农夫约翰上个星期刚刚建好了他的新牛棚，他使用了最新的挤奶技术。不幸的是，由于工程问题，每个牛栏都不一样。第一个星期，农夫约翰随便地让奶牛们进入牛栏，但是问题很快地显露出来：每头奶牛都只愿意在她们喜欢的那些牛栏中产奶。上个星期，农夫约翰刚刚收集到了奶牛们的爱好的信息（每头奶牛喜欢在哪些牛栏产奶）。一个牛栏只能容纳一头奶牛，当然，一头奶牛只能在一个牛栏中产奶。

给出奶牛们的爱好的信息，计算最大分配方案。

输入输出格式

输入格式：

第一行 两个整数，N (0 <= N <= 200) 和 M (0 <= M <= 200) 。N 是农夫约翰的奶牛数量，M 是新牛棚的牛栏数量。

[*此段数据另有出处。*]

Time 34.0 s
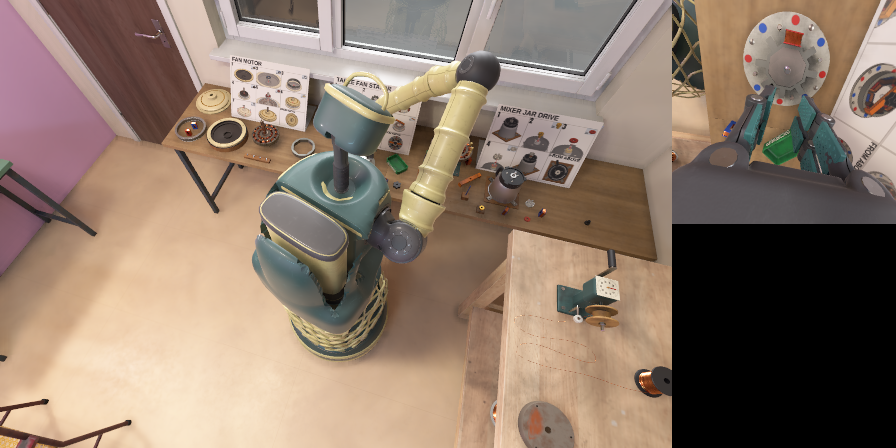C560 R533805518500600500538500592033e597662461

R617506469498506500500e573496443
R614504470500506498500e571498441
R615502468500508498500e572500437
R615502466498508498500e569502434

第二行到第N+1行 一共 N 行，每行对应一只奶牛。第一个数字 (Si) 是这头奶牛愿意在其中产奶的牛栏的数目 (0 <= Si <= M)。后面的 Si 个数表示这些牛栏的编号。牛栏的编号限定在区间 (1..M) 中，在同一行，一个牛栏不会被列出两次。

输出格式：

只有一行。输出一个整数，表示最多能分配到的牛栏的数量.

输入输出样例

输入样例#1：

5 5
2 2 5
3 2 3 4
2 1 5
3 1 2 5
1 2

输出样例#1：

4

说明

N (0 <= N <= 200)

M (0 <= M <= 200)

二分图最大匹配，匈牙利很稳，然而在洛谷上 P1894 能过，

POJ 就 WA 了，玄学问题。。。

附代码：

#include<iostream>
#include<algorithm>
#include<cstdio>
#include<cstring>
#define MAXN 210
using namespace std;
int n,m,s=0,ans=0;
int f[MAXN],a[MAXN][MAXN];
bool vis[MAXN];
bool find(int x){
     for(int i=1;i<=m;i++){
             if(!vis[i]&&a[x][i]){
                                  vis[i]=true;
                                  if(f[i]==-1||find(f[i])){
                                                           f[i]=x;
                                                           return true;
                                                           }
                                  }
             }
     return false;
}
int main(){
    int x,y;
    memset(a,0,sizeof(a));
    memset(f,-1,sizeof(f));
    memset(vis,false,sizeof(vis));
    scanf("%d%d",&n,&m);
    for(int i=1;i<=n;i++){
            scanf("%d",&x);
            for(int j=1;j<=x;j++){
                    scanf("%d",&y);
                    a[i][y]=1;
                    }
            }
    for(int i=1;i<=n;i++){
            memset(vis,false,sizeof(vis));
            if(find(i))
            s++;
            ans=max(s,ans);
            }
    printf("%d\n",ans);
    return 0;
}